Noche Suripanta | Por Hugo César Moreno |
Sí, es el traje
El personaje triste, esmirriado, bocabajeado con el
cabello endurecido con gel para peinar, calzado de negro mal boleado, traje
azul marino, corbata roja, amarilla o chillona, oliendo a brut y almohada,
compañero de viaje en el metro o el camión, debería tener un sabor filial, casi
militante, debería oler a compañero de cruzada. Sólo por el hecho de compartir
el mismo fondo y tragar los mismos desperdicios. Me debería surgir la palabra
camarada y escurrir una lágrima de comprensión: camarada, la liberación está
próxima, la corbata, símbolo de la opresión que padeces, será quemada en el
altar de la igualdad.
De alguna manera somos iguales,
de una manera muy culera, somos iguales, porque la igualdad es para los
iguales, hay algunos más iguales que otros. Somos iguales por esa ciudadanía
del vertedero. Por tanto, deberían estar dentro de las cosas que acepto. Pero
no. Ese personaje de rasurado matutino, de pulcritud a medias, de gesto
horrorizado frente a un niño con dulce en la mano a punto de joderle el trajecito
barato y la factura de la tintorería, es una de las ciento cincuenta y siete
cosas que más me cagan: el traje en conjunción con un pobretón que padece la
vestimenta de los oficinistas oprimidos.

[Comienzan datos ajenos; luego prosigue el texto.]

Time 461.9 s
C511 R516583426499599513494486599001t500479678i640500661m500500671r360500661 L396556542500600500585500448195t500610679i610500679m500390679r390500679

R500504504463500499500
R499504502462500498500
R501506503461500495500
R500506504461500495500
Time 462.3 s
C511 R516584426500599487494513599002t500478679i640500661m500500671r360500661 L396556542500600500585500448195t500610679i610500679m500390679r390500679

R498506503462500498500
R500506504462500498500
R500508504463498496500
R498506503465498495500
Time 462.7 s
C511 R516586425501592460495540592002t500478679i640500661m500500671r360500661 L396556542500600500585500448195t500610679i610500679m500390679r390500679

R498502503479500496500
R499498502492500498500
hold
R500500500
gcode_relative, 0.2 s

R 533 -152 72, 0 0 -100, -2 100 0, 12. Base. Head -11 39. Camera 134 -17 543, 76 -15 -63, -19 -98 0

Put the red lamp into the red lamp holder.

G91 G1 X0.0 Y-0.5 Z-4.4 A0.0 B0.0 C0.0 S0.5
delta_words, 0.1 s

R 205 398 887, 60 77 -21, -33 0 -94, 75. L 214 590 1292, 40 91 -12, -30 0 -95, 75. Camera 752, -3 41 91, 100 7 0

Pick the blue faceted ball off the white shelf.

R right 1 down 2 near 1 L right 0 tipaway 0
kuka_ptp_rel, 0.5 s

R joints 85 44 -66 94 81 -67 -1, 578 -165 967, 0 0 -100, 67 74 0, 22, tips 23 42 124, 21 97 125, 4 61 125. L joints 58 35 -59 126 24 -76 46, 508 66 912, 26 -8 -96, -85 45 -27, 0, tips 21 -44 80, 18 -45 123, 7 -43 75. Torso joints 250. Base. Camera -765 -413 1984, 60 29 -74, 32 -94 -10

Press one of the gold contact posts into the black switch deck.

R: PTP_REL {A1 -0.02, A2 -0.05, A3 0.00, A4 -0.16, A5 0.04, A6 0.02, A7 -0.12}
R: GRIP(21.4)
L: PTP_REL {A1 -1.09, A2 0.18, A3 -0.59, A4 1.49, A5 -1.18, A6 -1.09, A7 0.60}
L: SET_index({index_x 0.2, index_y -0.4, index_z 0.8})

Súper cagante. Lo peor es la ausencia de conciencia sobre su
condición de esclavos. Portan el trajecito con aire de superioridad todavía más
chacal que la marca pirata de la prenda.
Me subo al camión, hallo un lugar
junto a la ventana. Es un asiento mínimo, pero quepo bien solo. El pedo es que
el espacio reducido junto a mí será usado por otro pasajero. No tengo suerte y
se sienta un trajeado atormentado por los calores del verano. Se deja caer y
con su cuerpo me invita a salir de la unidad por la ventanilla, pero me afianzo
a mi lugar y opongo resistencia, órale culero, hágase pallá. Como no me muevo,
voltea a verme con un dejo de molestia. Lo ignoro pero siento cómo me carcomen las
ganas de arriarle un madrazo con el codo sobre su rostro sudoroso. Con gesto
flemático sacude la pelusa de su saco corriente, se acomoda la corbata y mira
mi ropa pandrosa (una playera de pearl jam y unos jeans grises con varias
puestas encima), ojea hacia abajo para corroborar la pulcritud de sus zapatos,
tienen manchas de pisotones marca metro y una ráfaga de frustración ensombrece
su mirada, pero mis vans viejos y sucios lo hacen sentirse superior a mí. Pobre
pendejo. Él tendrá que llegar a checar y pasarse ocho horas nalga en una
oficina donde la secretaria dostrés buena le da picones sexuales, pero no le
prestará aquellito por naco y pendejo y pobre. Pobrísimo pendejo, goza de una
ilusión de superioridad clasial sólo porque lleva traje, a güevo, pero traje.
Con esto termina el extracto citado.